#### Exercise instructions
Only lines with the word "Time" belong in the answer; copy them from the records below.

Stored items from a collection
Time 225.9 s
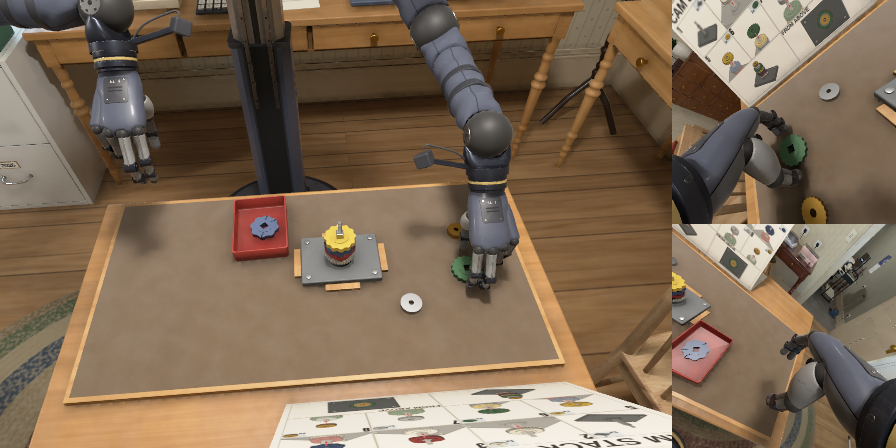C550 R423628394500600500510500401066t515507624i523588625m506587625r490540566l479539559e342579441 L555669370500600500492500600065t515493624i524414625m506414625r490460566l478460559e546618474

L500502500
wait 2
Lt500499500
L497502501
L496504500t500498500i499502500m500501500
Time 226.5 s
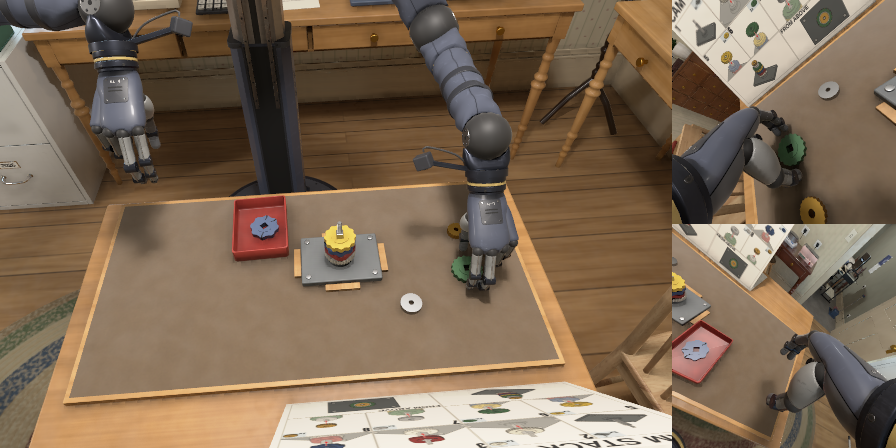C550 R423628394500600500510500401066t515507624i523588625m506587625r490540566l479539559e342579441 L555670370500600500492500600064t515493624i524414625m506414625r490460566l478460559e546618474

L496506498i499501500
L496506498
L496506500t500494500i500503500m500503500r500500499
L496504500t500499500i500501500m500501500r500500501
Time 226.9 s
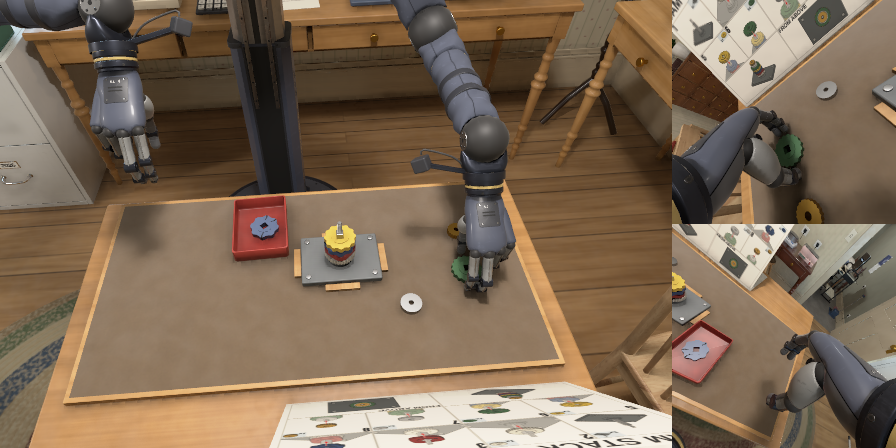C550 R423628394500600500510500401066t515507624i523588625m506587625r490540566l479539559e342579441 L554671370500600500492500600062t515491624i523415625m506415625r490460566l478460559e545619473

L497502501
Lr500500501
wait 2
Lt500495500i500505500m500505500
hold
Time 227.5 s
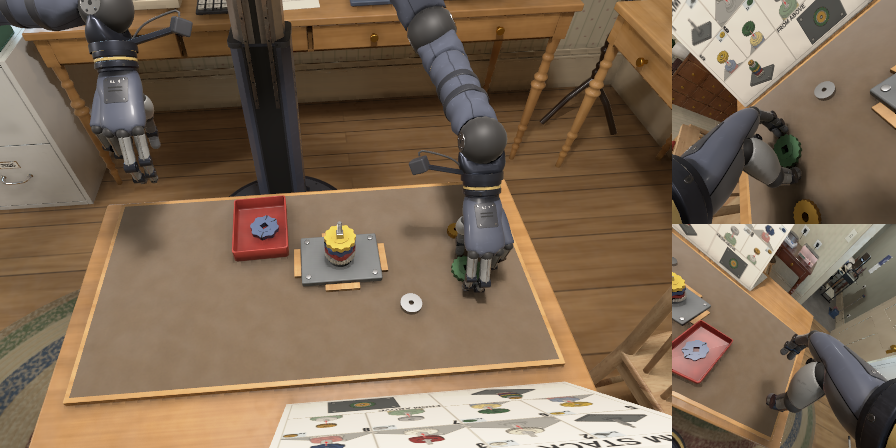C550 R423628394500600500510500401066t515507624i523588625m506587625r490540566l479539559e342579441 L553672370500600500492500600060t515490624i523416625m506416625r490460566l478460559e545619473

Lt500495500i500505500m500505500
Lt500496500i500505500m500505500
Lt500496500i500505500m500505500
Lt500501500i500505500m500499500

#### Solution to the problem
Time 225.9 s
Time 226.5 s
Time 226.9 s
Time 227.5 s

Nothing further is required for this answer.